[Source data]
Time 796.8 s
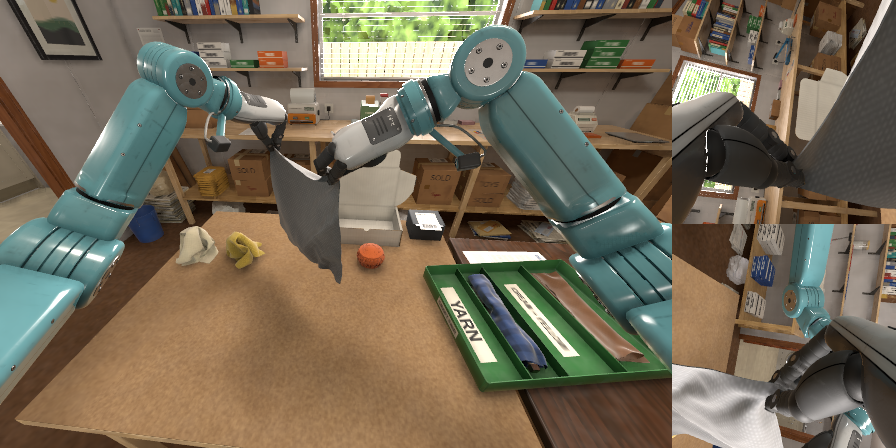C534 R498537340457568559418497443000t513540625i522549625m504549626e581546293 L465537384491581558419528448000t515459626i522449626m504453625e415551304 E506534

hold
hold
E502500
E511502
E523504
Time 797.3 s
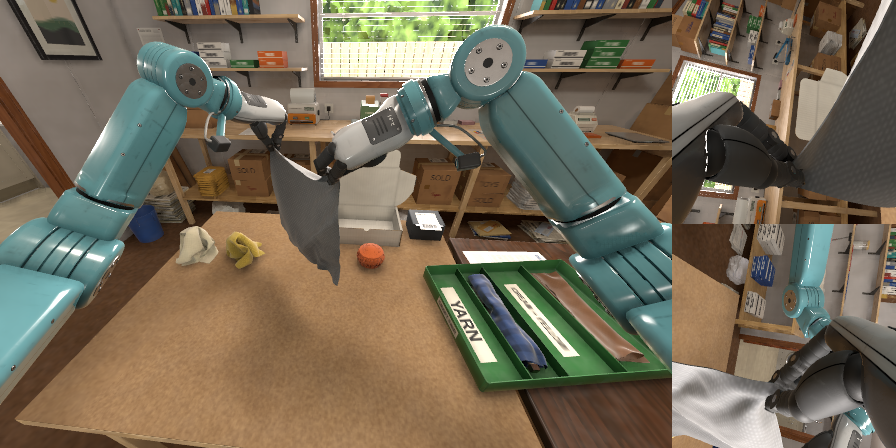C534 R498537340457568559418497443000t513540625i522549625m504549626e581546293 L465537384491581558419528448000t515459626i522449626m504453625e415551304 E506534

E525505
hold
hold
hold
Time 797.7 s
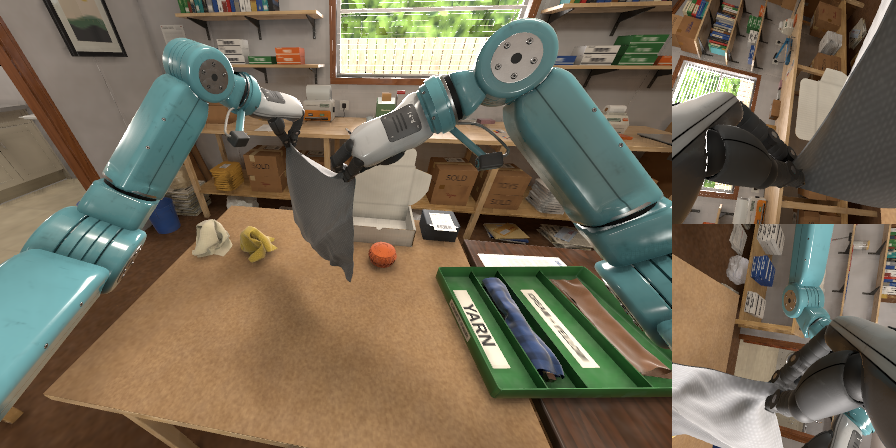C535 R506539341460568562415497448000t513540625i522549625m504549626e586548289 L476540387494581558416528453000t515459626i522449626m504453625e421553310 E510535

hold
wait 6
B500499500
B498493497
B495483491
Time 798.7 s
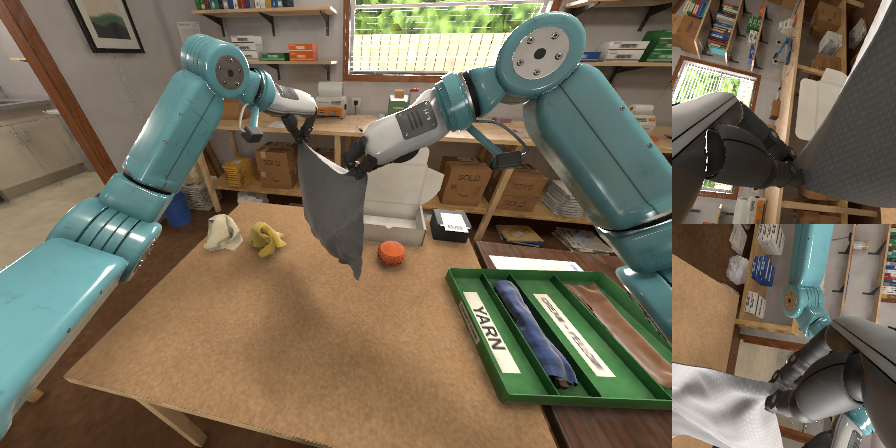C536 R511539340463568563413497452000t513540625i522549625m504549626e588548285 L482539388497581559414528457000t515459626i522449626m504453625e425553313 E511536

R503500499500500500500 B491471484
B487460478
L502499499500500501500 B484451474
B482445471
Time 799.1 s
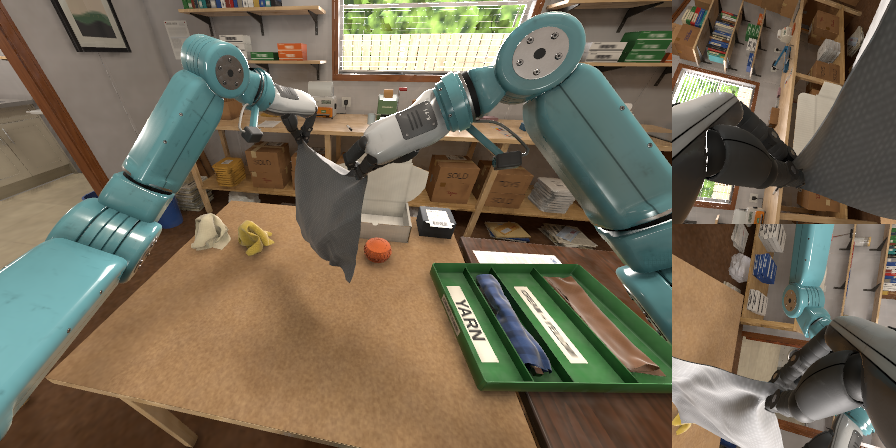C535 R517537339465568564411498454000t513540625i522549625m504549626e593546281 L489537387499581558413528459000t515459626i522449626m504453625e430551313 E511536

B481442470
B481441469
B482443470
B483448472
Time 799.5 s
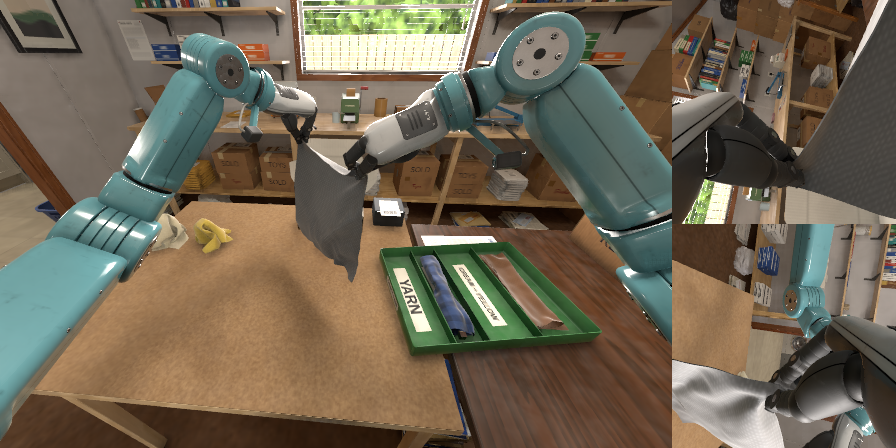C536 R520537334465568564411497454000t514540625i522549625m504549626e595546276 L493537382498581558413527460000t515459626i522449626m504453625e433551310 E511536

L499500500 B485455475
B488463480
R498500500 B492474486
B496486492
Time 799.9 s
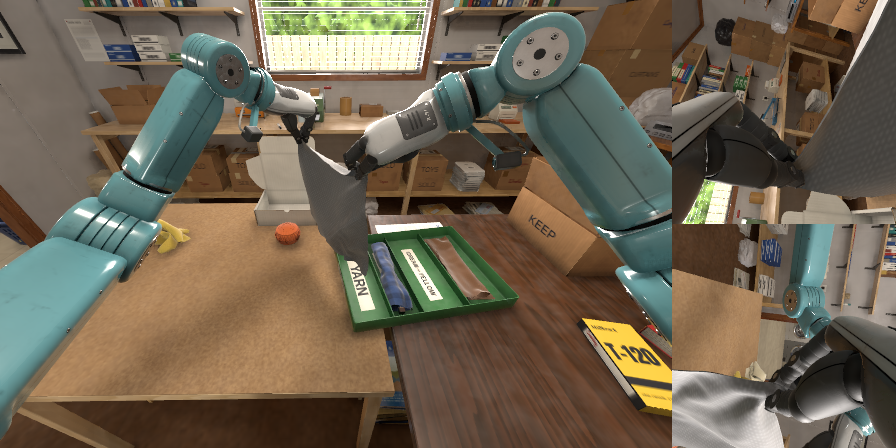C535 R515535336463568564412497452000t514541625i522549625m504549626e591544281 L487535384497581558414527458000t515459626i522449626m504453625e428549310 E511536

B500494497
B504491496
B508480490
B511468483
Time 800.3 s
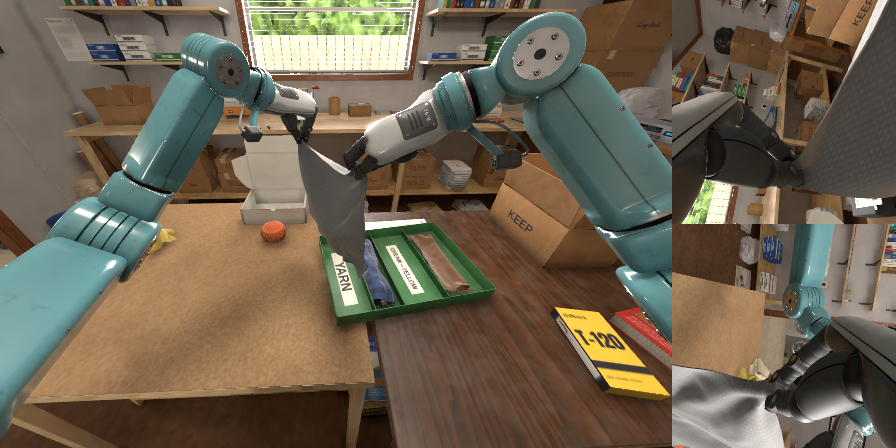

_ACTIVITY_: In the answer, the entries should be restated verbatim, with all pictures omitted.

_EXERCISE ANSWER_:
Time 796.8 s
C534 R498537340457568559418497443000t513540625i522549625m504549626e581546293 L465537384491581558419528448000t515459626i522449626m504453625e415551304 E506534

hold
hold
E502500
E511502
E523504
Time 797.3 s
C534 R498537340457568559418497443000t513540625i522549625m504549626e581546293 L465537384491581558419528448000t515459626i522449626m504453625e415551304 E506534

E525505
hold
hold
hold
Time 797.7 s
C535 R506539341460568562415497448000t513540625i522549625m504549626e586548289 L476540387494581558416528453000t515459626i522449626m504453625e421553310 E510535

hold
wait 6
B500499500
B498493497
B495483491
Time 798.7 s
C536 R511539340463568563413497452000t513540625i522549625m504549626e588548285 L482539388497581559414528457000t515459626i522449626m504453625e425553313 E511536

R503500499500500500500 B491471484
B487460478
L502499499500500501500 B484451474
B482445471
Time 799.1 s
C535 R517537339465568564411498454000t513540625i522549625m504549626e593546281 L489537387499581558413528459000t515459626i522449626m504453625e430551313 E511536

B481442470
B481441469
B482443470
B483448472
Time 799.5 s
C536 R520537334465568564411497454000t514540625i522549625m504549626e595546276 L493537382498581558413527460000t515459626i522449626m504453625e433551310 E511536

L499500500 B485455475
B488463480
R498500500 B492474486
B496486492
Time 799.9 s
C535 R515535336463568564412497452000t514541625i522549625m504549626e591544281 L487535384497581558414527458000t515459626i522449626m504453625e428549310 E511536

B500494497
B504491496
B508480490
B511468483
Time 800.3 s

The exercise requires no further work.